Marmara Gölü: Bunu da kuruttuk

Manisa'nın Gölmarmara ilçesindeki Marmara Gölü kuruma noktasına geldi. Yetkililer birbirini suçluyor, ekolojik yaşam tehlike altında, balıkçılar ve geçimini gölden sağlayan 7 köy ise çaresiz.

Google Haberlere Abone ol

DUVAR - Manisa’daki Marmara Gölü, 2011 yılından beri yüzey alanının yüzde 98,18'lik bir kısmını kaybetti. Neredeyse tamamen kuruyan gölde balıkçılık tamamen biterken, göldeki kurumalar nedeniyle çevredeki tarımsal üretim de ciddi oranda zarar gördü.

Balıkçılar, gölün kurumasından sorumlu tuttukları devlete bir de dava açtılar. Dava, bir yandan da Türkiye’nin ilk iklim davası olma özelliğini taşıyor.

'GÖLÜ BESLEYEN KANALDAN GÖLE SU VERİLMESİ, DSİ BARAJIYLA ENGELLENDİ'

Peki göl neden kurudu? Devlet yetkilileri ne söylüyor? Balıkçılar ne istiyor? Konu ile ilgili görüştüğümüz davacı balıkçı kooperatifinin avukatı Cem Altıparmak gölün neden kuruduğunu Gazete Duvar’a şu şekilde özetledi:

‘’Göl yeraltı ve yerüstü kaynakları olarak iki yerden besleniyor. Yerüstü suları açısından baktığımızda; gölü besleyen en önemli kanal olan Kumçayı’ndan göle su verilmesi, DSİ’nin yaptığı Gördes Barajı nedeniyle engellendi. 2009 tarihinde tamamlanan ve 2011'de hizmete alınan barajın tabanında delik olduğu ve su sızdırdığı bir yıl sonra ortaya çıktı. Bu yüzden 2015'te barajdaki su boşaltılarak zemin kaplaması yapıldı. Barajda su tutulması ve özellikle yaz aylarında Kumçayı’na su bırakılmaması sebebiyle göl günden güne kurumaya başladı.

Kamu idaresinin elinde Gördes Barajı’na rağmen göle suyun ulaşabilmesi için bir başka imkan daha var. Ancak Tarım ve Orman Bakanlığı bu alternatifi de hiçbir zaman gündemine almadı. Hem de bu konuda yerel, ulusal sivil toplum örgütlerinin, meslek odalarının, bölgedeki muhtarlıkların açık çağrısına, başvurularına rağmen.
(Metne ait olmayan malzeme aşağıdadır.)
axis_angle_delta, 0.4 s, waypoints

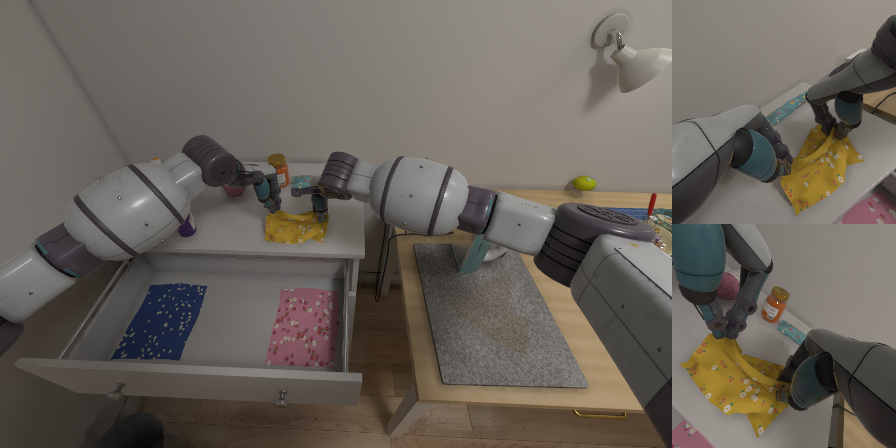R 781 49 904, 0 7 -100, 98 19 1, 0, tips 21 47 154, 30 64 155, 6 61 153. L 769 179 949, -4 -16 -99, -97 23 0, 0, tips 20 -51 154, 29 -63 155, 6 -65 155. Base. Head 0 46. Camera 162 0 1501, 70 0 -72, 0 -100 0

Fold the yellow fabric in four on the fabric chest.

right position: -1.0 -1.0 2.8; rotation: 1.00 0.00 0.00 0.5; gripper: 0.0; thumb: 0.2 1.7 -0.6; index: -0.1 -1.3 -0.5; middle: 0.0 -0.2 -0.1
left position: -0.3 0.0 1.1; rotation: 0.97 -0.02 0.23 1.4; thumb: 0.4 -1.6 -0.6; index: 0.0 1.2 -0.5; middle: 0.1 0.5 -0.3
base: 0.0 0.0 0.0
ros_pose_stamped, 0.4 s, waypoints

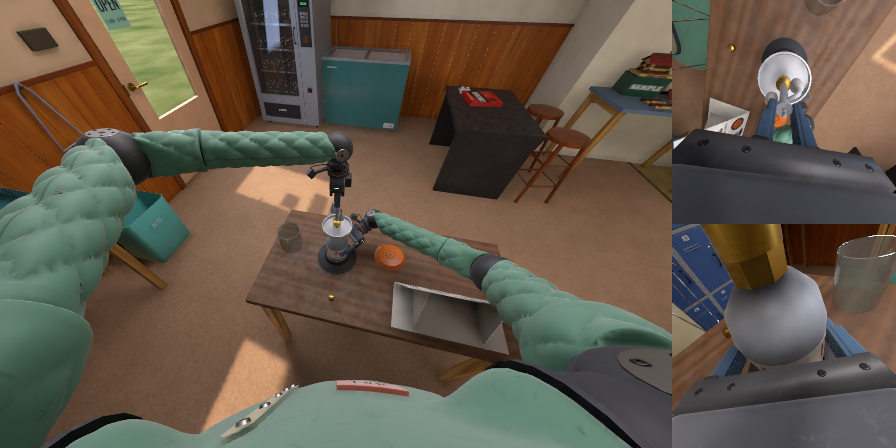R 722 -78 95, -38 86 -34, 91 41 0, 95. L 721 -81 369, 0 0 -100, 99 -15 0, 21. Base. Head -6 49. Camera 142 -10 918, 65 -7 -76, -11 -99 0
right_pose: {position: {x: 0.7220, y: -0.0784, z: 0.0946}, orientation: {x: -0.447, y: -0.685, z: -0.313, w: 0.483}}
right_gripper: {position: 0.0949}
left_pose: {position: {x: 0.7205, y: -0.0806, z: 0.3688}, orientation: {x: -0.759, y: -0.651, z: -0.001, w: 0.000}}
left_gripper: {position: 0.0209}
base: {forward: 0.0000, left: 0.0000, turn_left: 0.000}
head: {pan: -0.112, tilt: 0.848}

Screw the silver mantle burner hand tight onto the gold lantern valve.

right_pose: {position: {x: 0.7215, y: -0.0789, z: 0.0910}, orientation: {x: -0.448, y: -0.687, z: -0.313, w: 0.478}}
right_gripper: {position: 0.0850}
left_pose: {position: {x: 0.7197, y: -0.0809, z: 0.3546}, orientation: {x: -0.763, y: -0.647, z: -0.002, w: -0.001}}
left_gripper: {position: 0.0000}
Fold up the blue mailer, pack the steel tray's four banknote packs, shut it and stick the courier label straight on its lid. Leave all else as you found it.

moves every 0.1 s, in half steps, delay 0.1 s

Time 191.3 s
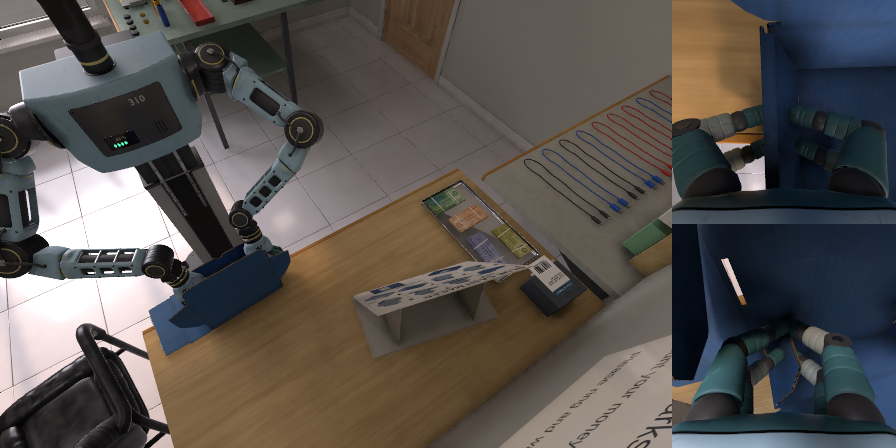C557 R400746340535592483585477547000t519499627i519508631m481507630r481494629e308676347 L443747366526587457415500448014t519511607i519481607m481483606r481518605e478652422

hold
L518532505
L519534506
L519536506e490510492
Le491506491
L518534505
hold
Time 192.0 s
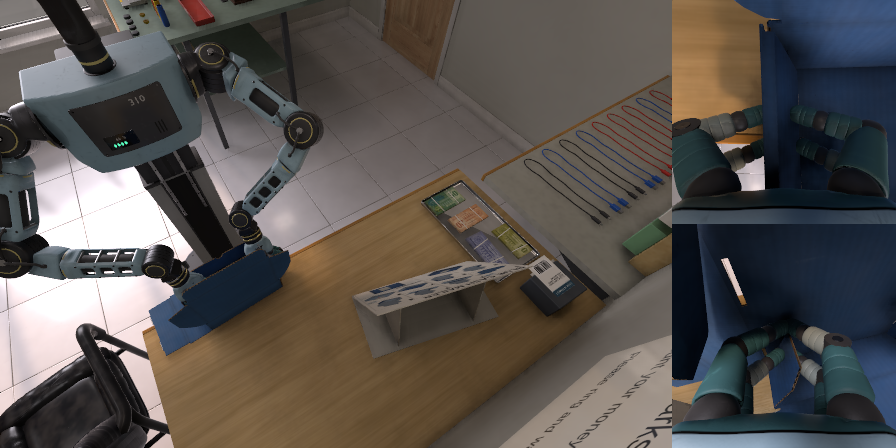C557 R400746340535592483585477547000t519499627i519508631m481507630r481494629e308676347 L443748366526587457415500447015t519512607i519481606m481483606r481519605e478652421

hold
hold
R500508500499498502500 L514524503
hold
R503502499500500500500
Nedir peki bu imkan; gölün yerüstü sularıyla beslenmesi amacıyla Gediz Nehri’nden göle su besleme kanalları inşa edilmiş zamanında. Bu suyun göle pompalanması için Ahmetli ilçesindeki regülatörün çalıştırılması gerekiyor. Ancak Bakanlık yüksek elektrik maliyeti gibi akıl almaz bir bahaneyle bu regülatörü çalıştırmadığı gibi bu regülatördeki kimi pompaları söküp başka yerlerde götürmüş. Bir kısım pompalar denetimsizlikten, bakımsızlıktan çalınmış ya da arızalanmış. Yani göle su pompalayacak regülatör de işlevsiz kalmış bu süreç içinde. Bakanlık, Ahmetli regülatöründeki pompaların akıbeti hakkında Doğa Derneği adına yapmış olduğumuz bilgi edinme başvurusuna cevap dahi vermedi. Oysa yasal olarak cevap vermek zorunda. Biz de verilmeyen cevap için Bilgi Edinme Değerlendirme Kurulu’na şikayette bulunduk.’’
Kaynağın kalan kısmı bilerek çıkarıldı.